Some may ask: Shouldn't doctors do everything possible to avoid breast cancer deaths? But consider the implications were that the only goal: we would start screening women at age 20 (yes, women can get cancer in their 20s), we would screen every month (yes some cancers grow so fast this would be the only way to catch them early), and we would never stop. In fact, if we wanted to really do everything possible, we would suggest prophylactic mastectomies in all women.

But you know this is crazy. Screening programs require a delicate balancing act. It's hard to make healthy people better, so it's doubly important that we don't make them worse.
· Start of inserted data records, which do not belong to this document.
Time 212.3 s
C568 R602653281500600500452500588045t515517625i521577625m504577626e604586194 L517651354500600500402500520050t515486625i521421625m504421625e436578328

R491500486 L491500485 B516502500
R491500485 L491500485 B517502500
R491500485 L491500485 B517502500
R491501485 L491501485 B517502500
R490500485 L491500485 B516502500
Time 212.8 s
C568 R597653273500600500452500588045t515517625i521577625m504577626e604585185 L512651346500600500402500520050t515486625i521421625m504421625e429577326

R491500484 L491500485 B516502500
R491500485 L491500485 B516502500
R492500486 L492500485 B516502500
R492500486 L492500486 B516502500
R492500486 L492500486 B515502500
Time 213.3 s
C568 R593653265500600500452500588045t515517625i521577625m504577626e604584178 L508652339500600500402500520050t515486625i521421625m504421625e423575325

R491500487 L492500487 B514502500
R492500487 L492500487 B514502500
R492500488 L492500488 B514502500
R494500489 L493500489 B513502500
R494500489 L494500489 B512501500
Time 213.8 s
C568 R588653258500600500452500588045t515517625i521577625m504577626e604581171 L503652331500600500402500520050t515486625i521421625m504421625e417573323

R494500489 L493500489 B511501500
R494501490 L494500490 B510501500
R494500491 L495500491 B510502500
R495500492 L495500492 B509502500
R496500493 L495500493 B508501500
One of my colleagues likens designing screening programs to operating a control console with multiple dials. There's a dial to turn for how young to start. There's a dial for how old to end. There's a dial for how frequently to screen. There's a dial for how intensive a test to use (e.g. physical exam, mammography, MRI). And there's a dial for how hard to look for abnormalities in the examination (the threshold at which an exam is labeled "abnormal").

There is one thing doctors are sure of: the right position is not to turn the dials all the way up. That's a recipe for lots of unnecessary anxiety, false alarms, biopsies, surgeries and overdiagnosis. Dialing up screening programs is definitely not the path to a healthy population.

The Task Force recognized this. They found that most of the benefit of mammography could be preserved -- and the harms substantially reduced - if the dials were turned down a bit. So did the American College of Obstetricians and Gynecologists last week, when they dialed down their recommendation for how frequently cervical cancer screening should be performed.

These are example of how all of us - doctors, reporters, policymakers and the general public - need to think about screening tests in general. It's simply not healthy to look too hard for things to be wrong in the well. No one wants to make people sick in the pursuit of health.